Players Flex Their Mental Muscles With Brain Age for Nintendo DS
Incredible 'Brain-Training' Craze in Japan Moves Across Ocean to the United States
REDMOND, Wash., Jan. 30 /PRNewswire/ -- After decades of exercising players' thumbs, Nintendo is now moving to their minds. Brain Age(TM): Train Your Brain in Minutes a Day for Nintendo DS(TM) will help players flex their mental muscles. Brain Age represents the first in a series of U.S. brain-training titles that already have taken Japan by storm.
(Photo: http://www.newscom.com/cgi-bin/prnh/20060130/LAM055 ) (Logo: http://www.newscom.com/cgi-bin/prnh/20050516/NINTENDODSLOGO )

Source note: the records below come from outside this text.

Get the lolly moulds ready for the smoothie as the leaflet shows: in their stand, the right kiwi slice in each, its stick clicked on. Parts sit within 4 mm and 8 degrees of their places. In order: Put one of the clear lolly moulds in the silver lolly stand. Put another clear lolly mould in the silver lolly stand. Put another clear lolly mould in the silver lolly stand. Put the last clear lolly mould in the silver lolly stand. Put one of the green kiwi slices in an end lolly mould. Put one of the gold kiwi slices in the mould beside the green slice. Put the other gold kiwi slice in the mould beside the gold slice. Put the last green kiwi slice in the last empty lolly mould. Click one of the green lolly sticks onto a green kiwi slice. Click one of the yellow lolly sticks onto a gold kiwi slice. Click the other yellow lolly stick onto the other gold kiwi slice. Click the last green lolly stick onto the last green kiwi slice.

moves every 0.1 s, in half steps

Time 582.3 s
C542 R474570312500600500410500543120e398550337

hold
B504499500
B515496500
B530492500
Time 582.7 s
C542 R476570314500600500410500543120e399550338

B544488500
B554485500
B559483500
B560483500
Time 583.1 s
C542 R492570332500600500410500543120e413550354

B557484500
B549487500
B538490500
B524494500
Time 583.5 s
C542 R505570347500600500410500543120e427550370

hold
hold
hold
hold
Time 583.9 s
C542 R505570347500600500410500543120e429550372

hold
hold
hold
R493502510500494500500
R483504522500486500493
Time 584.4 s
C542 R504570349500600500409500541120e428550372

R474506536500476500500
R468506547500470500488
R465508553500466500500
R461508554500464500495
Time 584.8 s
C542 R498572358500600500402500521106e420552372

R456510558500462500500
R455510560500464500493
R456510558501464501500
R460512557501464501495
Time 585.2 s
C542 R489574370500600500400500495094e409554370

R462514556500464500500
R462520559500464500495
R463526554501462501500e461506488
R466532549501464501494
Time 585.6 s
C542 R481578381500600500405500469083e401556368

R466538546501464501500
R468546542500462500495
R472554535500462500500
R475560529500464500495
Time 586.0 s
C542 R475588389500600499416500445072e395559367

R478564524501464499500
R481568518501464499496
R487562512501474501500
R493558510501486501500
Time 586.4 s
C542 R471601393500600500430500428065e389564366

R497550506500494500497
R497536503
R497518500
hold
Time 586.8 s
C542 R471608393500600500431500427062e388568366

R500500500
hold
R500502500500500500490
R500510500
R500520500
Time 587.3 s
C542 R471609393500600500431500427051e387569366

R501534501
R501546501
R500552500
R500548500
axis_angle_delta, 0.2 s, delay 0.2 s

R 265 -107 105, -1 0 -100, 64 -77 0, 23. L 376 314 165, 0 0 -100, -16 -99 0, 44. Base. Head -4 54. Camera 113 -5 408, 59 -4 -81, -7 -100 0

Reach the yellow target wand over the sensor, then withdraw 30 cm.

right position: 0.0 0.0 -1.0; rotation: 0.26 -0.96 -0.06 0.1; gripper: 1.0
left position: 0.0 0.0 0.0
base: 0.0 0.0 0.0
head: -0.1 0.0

Brain exercise has been a hot topic lately. Baby Boomers and test-prepping school kids alike want to challenge themselves. In fact, a recent Time magazine article cited Brain Age in its exploration of the trend of people looking for ways to exercise their brains.
But Baby Boomers picking up a video game system? It's not as far-fetched as you might think. Three separate titles in the brain-training series are currently a huge craze in Japan. Each of them has achieved sales of more than 1 million units, with the most recent title hitting that milestone in less than a month. The craze has been fueled largely by older players, many of whom had never played a video game system before.
Brain Age (known as Brain Training in Japan) was inspired by the work of Professor Ryuta Kawashima, a prominent Japanese neuroscientist. His studies evaluated the effect of performing reading and mathematic exercises to help stimulate the brain.
"Young or old, everyone looks for ways to get a mental edge," says Reggie Fils-Aime, Nintendo of America's executive vice president of sales & marketing. "Our brain-training series, led by Brain Age, builds on the popularity of word and number puzzles and acts as a treadmill for the mind."
Brain Age presents players with a series of fun mental brain-training challenges that incorporate word memorization, counting and reading. It even includes sudoku number puzzles, which have become extremely popular features in newspapers around the country. The distinctive touch screen of Nintendo DS lets users write their responses, just as though they were using a PDA. Players even turn the Nintendo DS sideways to make it feel more familiar, like a book. The more often users challenge themselves, the better they become at the tasks and the lower their estimated DS "brain age."
Nintendo's brain-training series of games represent a cornerstone of Nintendo's aim to expand the world of video games to new audiences. The second title in the series, Big Brain Academy (known as Brain Flex in Japan) offers players 15 fun activities that test their brain powers in areas like logic, memory, math and analysis. Up to eight people can play with a single game card, and each activity takes less than a minute to complete.
Brain Age: Train Your Brain in Minutes a Day is rated E for Everyone and launches on April 17. Big Brain Academy is Rated E for Everyone and launches May 30.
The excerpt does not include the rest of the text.